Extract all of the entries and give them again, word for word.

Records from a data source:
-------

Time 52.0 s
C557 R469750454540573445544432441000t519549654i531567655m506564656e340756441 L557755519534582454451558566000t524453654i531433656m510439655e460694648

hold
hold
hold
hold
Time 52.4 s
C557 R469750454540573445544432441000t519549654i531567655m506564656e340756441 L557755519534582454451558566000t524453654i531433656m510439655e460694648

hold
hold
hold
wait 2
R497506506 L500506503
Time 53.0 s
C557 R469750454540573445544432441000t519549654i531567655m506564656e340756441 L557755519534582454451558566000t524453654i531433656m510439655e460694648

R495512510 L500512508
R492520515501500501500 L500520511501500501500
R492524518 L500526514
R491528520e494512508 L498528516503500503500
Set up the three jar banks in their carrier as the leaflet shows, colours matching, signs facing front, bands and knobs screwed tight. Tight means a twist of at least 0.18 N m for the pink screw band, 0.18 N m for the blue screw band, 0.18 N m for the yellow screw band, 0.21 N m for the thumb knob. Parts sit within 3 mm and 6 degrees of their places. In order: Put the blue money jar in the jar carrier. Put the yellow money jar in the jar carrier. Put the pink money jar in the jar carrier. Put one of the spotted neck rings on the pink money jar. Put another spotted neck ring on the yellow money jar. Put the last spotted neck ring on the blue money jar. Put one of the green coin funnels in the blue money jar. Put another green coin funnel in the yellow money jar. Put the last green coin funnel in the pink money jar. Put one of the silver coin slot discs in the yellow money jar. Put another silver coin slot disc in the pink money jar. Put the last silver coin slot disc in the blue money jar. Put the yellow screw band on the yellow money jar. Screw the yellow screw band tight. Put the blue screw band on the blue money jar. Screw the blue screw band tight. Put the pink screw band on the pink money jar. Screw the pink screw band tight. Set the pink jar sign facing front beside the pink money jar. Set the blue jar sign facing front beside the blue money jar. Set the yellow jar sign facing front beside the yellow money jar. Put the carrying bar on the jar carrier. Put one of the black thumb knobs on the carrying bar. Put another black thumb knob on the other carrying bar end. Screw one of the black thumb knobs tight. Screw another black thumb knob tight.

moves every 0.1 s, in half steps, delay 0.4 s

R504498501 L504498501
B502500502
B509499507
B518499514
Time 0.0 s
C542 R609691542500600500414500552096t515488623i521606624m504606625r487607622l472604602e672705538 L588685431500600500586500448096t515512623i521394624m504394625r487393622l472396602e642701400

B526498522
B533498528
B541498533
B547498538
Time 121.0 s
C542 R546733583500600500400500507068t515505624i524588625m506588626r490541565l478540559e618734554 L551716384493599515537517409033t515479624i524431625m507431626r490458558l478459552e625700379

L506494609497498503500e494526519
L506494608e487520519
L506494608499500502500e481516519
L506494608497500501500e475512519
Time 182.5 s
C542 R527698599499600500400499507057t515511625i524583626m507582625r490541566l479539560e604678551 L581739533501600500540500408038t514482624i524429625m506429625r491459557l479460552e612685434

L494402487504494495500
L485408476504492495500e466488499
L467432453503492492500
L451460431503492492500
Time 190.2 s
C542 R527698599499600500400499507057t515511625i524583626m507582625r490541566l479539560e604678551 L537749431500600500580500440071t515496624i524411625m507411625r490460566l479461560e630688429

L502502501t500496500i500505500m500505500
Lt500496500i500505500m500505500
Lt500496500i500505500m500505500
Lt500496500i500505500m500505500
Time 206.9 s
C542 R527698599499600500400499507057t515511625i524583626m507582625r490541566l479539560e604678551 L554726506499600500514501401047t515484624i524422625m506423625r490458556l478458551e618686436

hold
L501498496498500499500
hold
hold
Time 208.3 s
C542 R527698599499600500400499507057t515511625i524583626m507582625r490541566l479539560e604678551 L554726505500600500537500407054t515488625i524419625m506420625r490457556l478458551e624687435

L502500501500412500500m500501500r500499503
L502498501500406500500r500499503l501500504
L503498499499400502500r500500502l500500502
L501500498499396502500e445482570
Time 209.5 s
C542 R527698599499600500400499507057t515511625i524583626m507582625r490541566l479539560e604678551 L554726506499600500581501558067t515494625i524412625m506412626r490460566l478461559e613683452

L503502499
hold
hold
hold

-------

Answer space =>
Time 52.0 s
C557 R469750454540573445544432441000t519549654i531567655m506564656e340756441 L557755519534582454451558566000t524453654i531433656m510439655e460694648

hold
hold
hold
hold
Time 52.4 s
C557 R469750454540573445544432441000t519549654i531567655m506564656e340756441 L557755519534582454451558566000t524453654i531433656m510439655e460694648

hold
hold
hold
wait 2
R497506506 L500506503
Time 53.0 s
C557 R469750454540573445544432441000t519549654i531567655m506564656e340756441 L557755519534582454451558566000t524453654i531433656m510439655e460694648

R495512510 L500512508
R492520515501500501500 L500520511501500501500
R492524518 L500526514
R491528520e494512508 L498528516503500503500
Set up the three jar banks in their carrier as the leaflet shows, colours matching, signs facing front, bands and knobs screwed tight. Tight means a twist of at least 0.18 N m for the pink screw band, 0.18 N m for the blue screw band, 0.18 N m for the yellow screw band, 0.21 N m for the thumb knob. Parts sit within 3 mm and 6 degrees of their places. In order: Put the blue money jar in the jar carrier. Put the yellow money jar in the jar carrier. Put the pink money jar in the jar carrier. Put one of the spotted neck rings on the pink money jar. Put another spotted neck ring on the yellow money jar. Put the last spotted neck ring on the blue money jar. Put one of the green coin funnels in the blue money jar. Put another green coin funnel in the yellow money jar. Put the last green coin funnel in the pink money jar. Put one of the silver coin slot discs in the yellow money jar. Put another silver coin slot disc in the pink money jar. Put the last silver coin slot disc in the blue money jar. Put the yellow screw band on the yellow money jar. Screw the yellow screw band tight. Put the blue screw band on the blue money jar. Screw the blue screw band tight. Put the pink screw band on the pink money jar. Screw the pink screw band tight. Set the pink jar sign facing front beside the pink money jar. Set the blue jar sign facing front beside the blue money jar. Set the yellow jar sign facing front beside the yellow money jar. Put the carrying bar on the jar carrier. Put one of the black thumb knobs on the carrying bar. Put another black thumb knob on the other carrying bar end. Screw one of the black thumb knobs tight. Screw another black thumb knob tight.

moves every 0.1 s, in half steps, delay 0.4 s

R504498501 L504498501
B502500502
B509499507
B518499514
Time 0.0 s
C542 R609691542500600500414500552096t515488623i521606624m504606625r487607622l472604602e672705538 L588685431500600500586500448096t515512623i521394624m504394625r487393622l472396602e642701400

B526498522
B533498528
B541498533
B547498538
Time 121.0 s
C542 R546733583500600500400500507068t515505624i524588625m506588626r490541565l478540559e618734554 L551716384493599515537517409033t515479624i524431625m507431626r490458558l478459552e625700379

L506494609497498503500e494526519
L506494608e487520519
L506494608499500502500e481516519
L506494608497500501500e475512519
Time 182.5 s
C542 R527698599499600500400499507057t515511625i524583626m507582625r490541566l479539560e604678551 L581739533501600500540500408038t514482624i524429625m506429625r491459557l479460552e612685434

L494402487504494495500
L485408476504492495500e466488499
L467432453503492492500
L451460431503492492500
Time 190.2 s
C542 R527698599499600500400499507057t515511625i524583626m507582625r490541566l479539560e604678551 L537749431500600500580500440071t515496624i524411625m507411625r490460566l479461560e630688429

L502502501t500496500i500505500m500505500
Lt500496500i500505500m500505500
Lt500496500i500505500m500505500
Lt500496500i500505500m500505500
Time 206.9 s
C542 R527698599499600500400499507057t515511625i524583626m507582625r490541566l479539560e604678551 L554726506499600500514501401047t515484624i524422625m506423625r490458556l478458551e618686436

hold
L501498496498500499500
hold
hold
Time 208.3 s
C542 R527698599499600500400499507057t515511625i524583626m507582625r490541566l479539560e604678551 L554726505500600500537500407054t515488625i524419625m506420625r490457556l478458551e624687435

L502500501500412500500m500501500r500499503
L502498501500406500500r500499503l501500504
L503498499499400502500r500500502l500500502
L501500498499396502500e445482570
Time 209.5 s
C542 R527698599499600500400499507057t515511625i524583626m507582625r490541566l479539560e604678551 L554726506499600500581501558067t515494625i524412625m506412626r490460566l478461559e613683452

L503502499
hold
hold
hold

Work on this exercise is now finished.